同時に、周囲の人達が持つ“彼”に関する誤った情報で 母を心配させまいとする心遣いも見えます
ひょっとすると これを利用?してサプライズっぽくしたのかもしれません

桜良は母が “彼” を気に入ってくれることを確信していた様です

「共病文庫」の序盤には、恭子がこれを読んだ時のことを考え、恭子への謝罪も書かれていますが、映画の中で高校時代の恭子にこれを読ませたかどうかは疑問です

恭子が読んだのは友達になった後かもしれません

桜良の様子がおかしかったあの日、心配した彼が夜の病院に駆けつけたけれど、理由は語らずに終わりました。

「共病文庫」にはこの日 2005年5月25日の冒頭に「寿命が半分に縮まった。」とあります
劇中では 読まれていません

映画版ではGW前に「1年もつかどうか」と説明していたので、あの日 5月25日の時点で「あと半年もつかどうか」まで減っていたことになります

一時退院は 春樹が病院に忍び込んだ日から 17日後の 6月11日
春樹が桜良の病気の事を知ったのは 4月12日 ですから
ちょうど 2カ月間だったという事になります

実写映画は原作と違い、時間的対比が追加され、桜良の発した言葉から繋がる「春樹が教師になった未来」がそこにあり、まだ「彼女の最後の謎」と「仲良し君と親友恭子への願い」は未消化のまま、伝わっていない状態から始まります

桜良と春樹 という名前の取り合わせについて、旅行の電車の中と終盤の手紙で 原作を意識して作られていることがわかります

全体的に明るい画になるよう、登場する店や場所なども明るく派手めな場所が選定され、その対比でより深い悲しみを感じさせる作りになっています。

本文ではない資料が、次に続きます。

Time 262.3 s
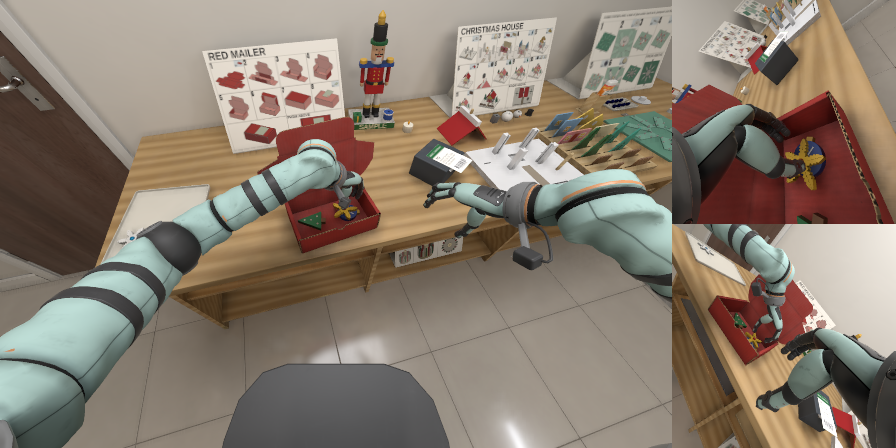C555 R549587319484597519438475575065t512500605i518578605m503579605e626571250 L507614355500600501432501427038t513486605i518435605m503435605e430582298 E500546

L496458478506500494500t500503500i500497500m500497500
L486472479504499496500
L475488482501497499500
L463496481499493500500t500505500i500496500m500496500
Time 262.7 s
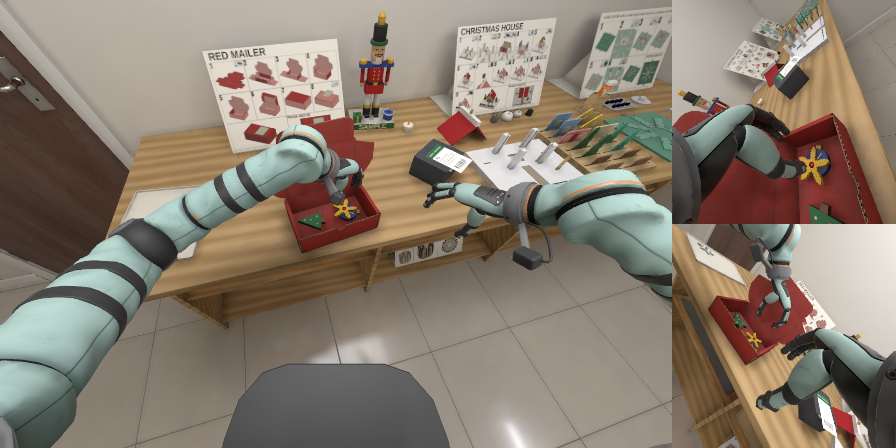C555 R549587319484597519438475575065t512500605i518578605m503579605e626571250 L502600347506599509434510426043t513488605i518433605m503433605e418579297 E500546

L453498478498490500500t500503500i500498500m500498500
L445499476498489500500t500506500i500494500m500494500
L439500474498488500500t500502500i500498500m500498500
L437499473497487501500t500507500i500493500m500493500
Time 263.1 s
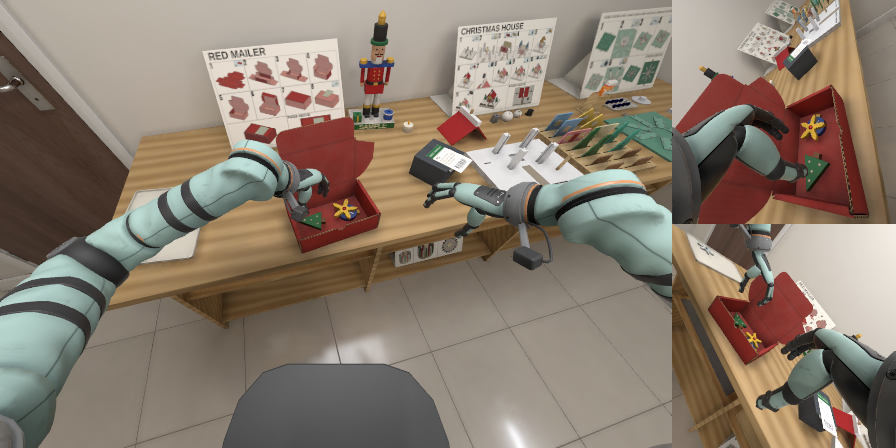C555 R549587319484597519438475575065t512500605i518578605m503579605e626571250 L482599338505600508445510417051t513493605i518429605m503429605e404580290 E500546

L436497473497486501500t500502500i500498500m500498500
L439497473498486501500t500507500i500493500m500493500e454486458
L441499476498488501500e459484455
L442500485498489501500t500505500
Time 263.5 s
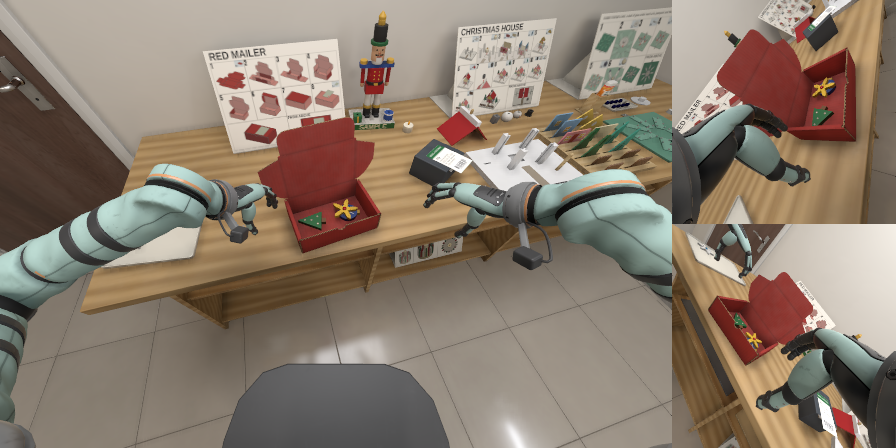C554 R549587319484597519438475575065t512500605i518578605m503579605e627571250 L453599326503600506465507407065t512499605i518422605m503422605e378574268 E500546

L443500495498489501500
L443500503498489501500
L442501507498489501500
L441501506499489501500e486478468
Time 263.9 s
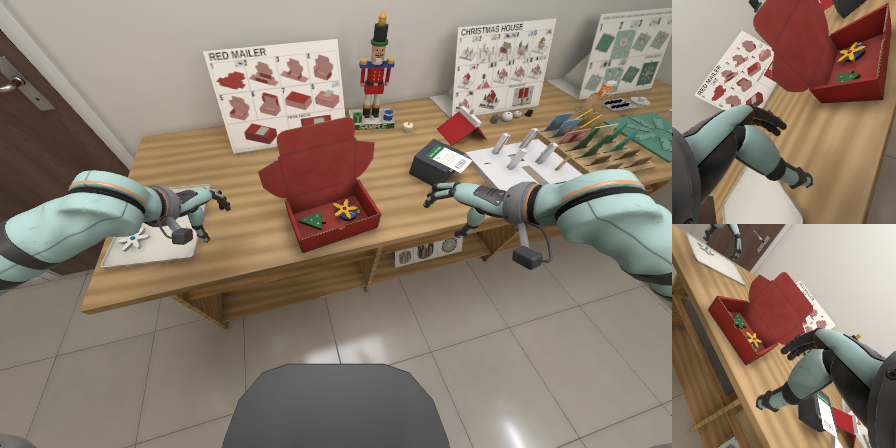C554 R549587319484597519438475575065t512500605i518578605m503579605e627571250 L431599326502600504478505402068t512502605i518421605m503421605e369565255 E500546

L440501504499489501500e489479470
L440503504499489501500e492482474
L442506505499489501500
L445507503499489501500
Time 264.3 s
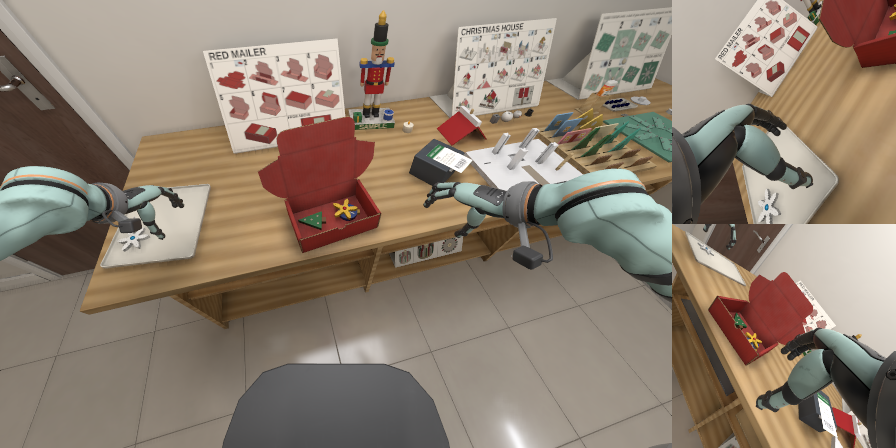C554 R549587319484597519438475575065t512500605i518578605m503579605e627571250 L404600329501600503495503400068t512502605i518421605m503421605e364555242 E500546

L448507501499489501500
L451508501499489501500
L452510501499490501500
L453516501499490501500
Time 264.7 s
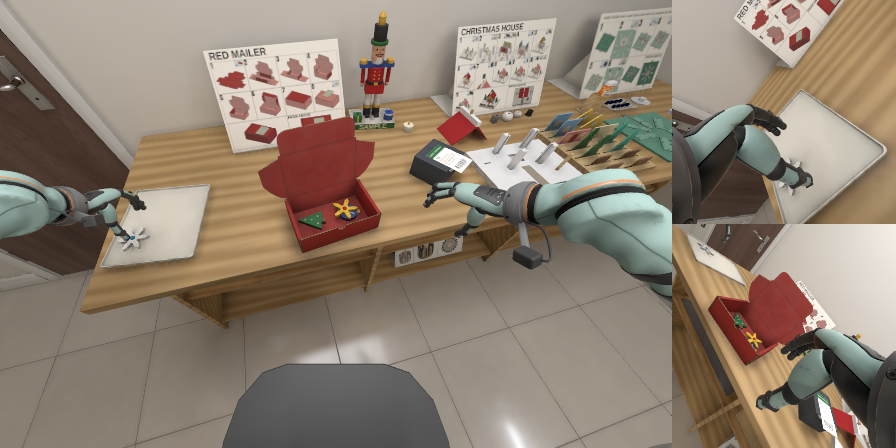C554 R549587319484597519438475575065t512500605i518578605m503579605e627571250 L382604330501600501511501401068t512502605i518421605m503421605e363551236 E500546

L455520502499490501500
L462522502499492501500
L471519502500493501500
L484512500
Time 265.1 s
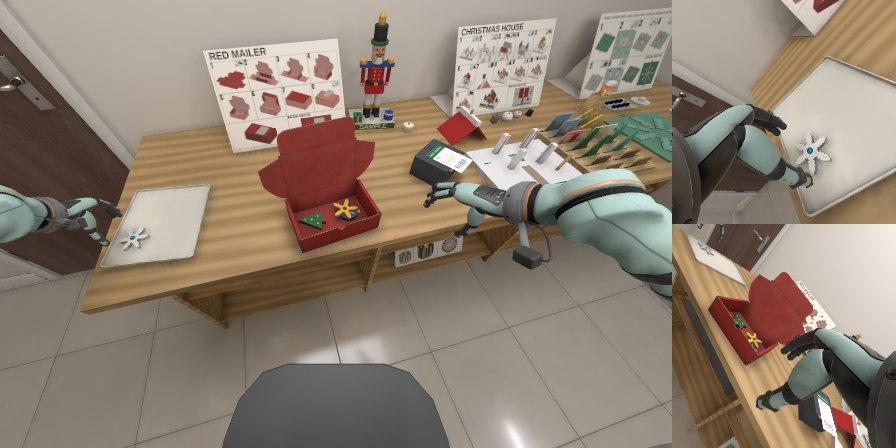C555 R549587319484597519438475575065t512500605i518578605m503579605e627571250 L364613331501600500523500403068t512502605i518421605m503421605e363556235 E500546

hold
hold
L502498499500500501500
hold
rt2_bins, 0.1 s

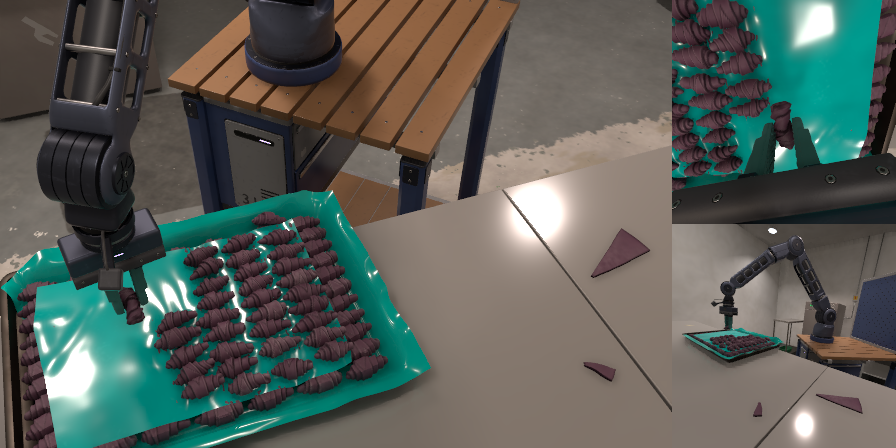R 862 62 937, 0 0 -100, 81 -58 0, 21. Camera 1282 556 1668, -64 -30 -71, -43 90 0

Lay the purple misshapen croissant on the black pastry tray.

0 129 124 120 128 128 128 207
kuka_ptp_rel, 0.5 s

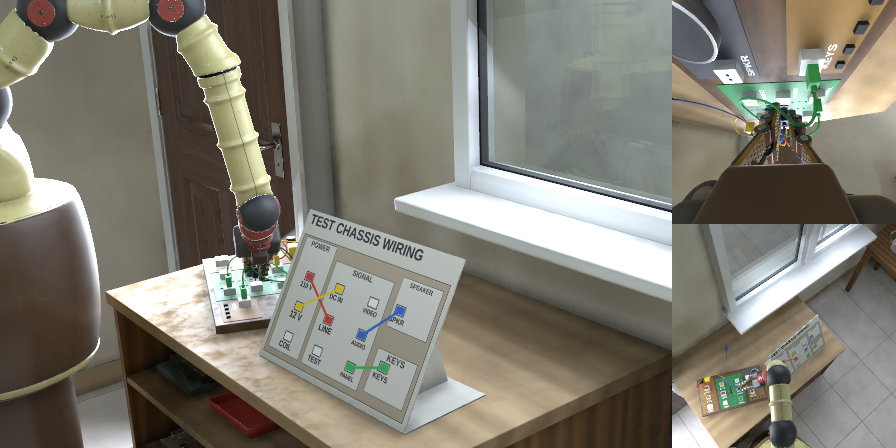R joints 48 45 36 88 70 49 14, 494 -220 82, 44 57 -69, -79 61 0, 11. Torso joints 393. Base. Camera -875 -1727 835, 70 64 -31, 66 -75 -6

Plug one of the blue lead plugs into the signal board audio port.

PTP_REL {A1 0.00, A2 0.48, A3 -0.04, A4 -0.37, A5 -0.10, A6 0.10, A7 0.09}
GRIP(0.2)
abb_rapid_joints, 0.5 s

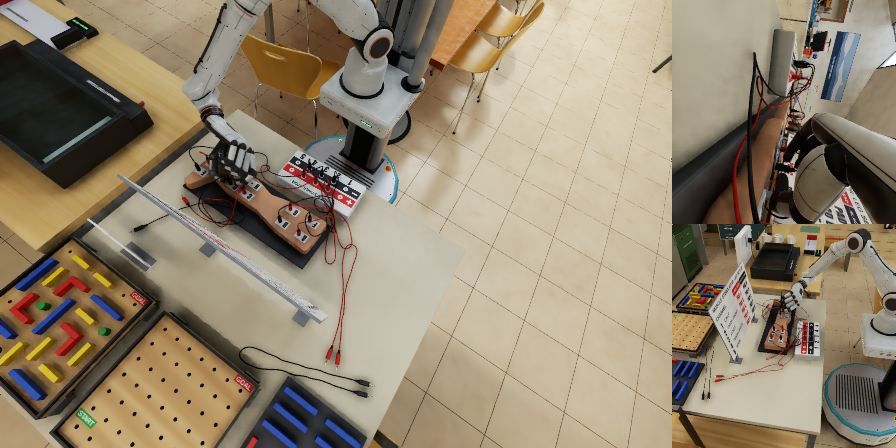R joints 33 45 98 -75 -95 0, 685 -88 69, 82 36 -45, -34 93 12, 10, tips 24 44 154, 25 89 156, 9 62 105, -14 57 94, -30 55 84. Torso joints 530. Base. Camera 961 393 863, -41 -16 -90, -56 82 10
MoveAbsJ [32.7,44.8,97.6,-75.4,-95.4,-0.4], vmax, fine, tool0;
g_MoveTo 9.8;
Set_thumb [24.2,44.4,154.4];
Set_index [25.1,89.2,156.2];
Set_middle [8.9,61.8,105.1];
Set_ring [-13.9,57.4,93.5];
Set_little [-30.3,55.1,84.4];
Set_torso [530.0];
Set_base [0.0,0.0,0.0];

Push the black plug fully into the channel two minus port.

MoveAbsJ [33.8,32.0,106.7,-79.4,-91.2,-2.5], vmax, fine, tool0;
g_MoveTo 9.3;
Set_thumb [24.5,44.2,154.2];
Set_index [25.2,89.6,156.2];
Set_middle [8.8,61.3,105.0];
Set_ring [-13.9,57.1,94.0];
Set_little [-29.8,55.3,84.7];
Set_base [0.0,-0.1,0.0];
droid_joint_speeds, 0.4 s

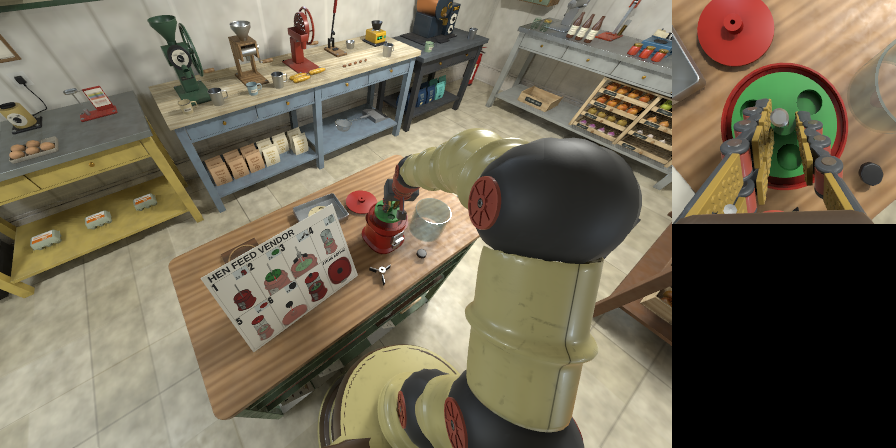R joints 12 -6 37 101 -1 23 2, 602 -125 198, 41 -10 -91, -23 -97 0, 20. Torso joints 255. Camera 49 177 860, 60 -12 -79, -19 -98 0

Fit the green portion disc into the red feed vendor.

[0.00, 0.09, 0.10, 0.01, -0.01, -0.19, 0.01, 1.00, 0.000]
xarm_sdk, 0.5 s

原作小説のその後の物語が描かれた「父と追憶の誰かに」という短編(30ページほどの非売品)では、桜良の兄の存在が物語のキーになっていますが、映画では写真や葬儀のシーンでもその姿は無く、省略されているようです

学生時代のシーン。桜良が亡くなった後に初めて大人達が登場する点も、良い感じでした
事情を知っている大人や親族を登場させず、旅行先でのいざこざもなく、二人と恭子の関係をしっかり見せたのは正解だったと思います

全ての工夫が相乗効果を生み、出演者の魅力と相まって奇跡的に昇華された作品に仕上がっていると感じました

何度見直しても楽しめ、新たな発見がある名作です

※2020年9月4日の金曜ロードショー での放送告知が1カ月前から解禁されました。
これを機会にぜひ一度、もう一度見てもらいたい作品です。